Fossil Mountain Ice Cave has a combination of hazards that have resulted in frequent rescues. The safe exploration of this cave requires the participation of cavers with previous experience with this cave; expertise in ice and rock caving; specialized and appropriate caving equipment; and detailed planning and preparation, including the prepositioning of ropes, for a visit to this cave. Also, visiting this cave has detrimental effects on the preservation of scientifically significant ice deposits found within this cave. For example, visitor-induced melting of ice deposits was noted as early as 1975.

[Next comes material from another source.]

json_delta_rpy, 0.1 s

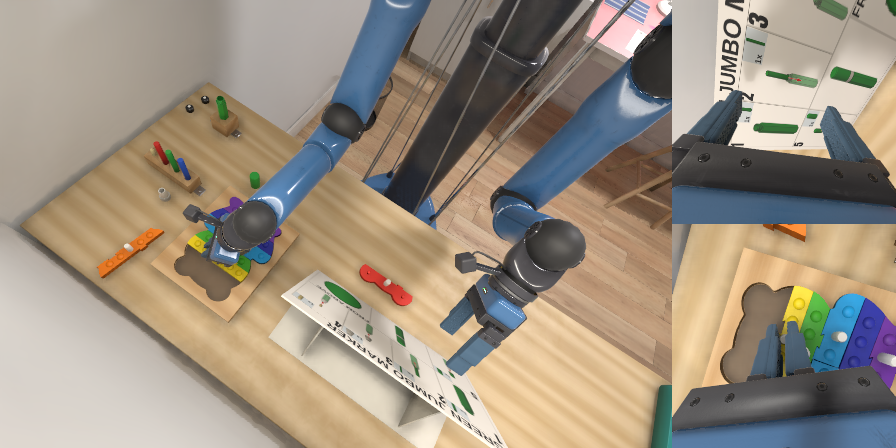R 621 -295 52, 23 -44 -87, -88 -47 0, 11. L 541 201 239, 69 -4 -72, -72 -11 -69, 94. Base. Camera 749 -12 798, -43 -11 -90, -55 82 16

The analysis of measurements of stable isotopes of oxygen and hydrogen recovered form samples of ice collected from Fossil Mountain Ice Cave provided a record of paleotemperatures of this part of the Teton Range for the past 175 years. They showed a continuing increase in local temperatures over the past the past 160 years. In addition, two consecutive very cold years in the early 1870s were found.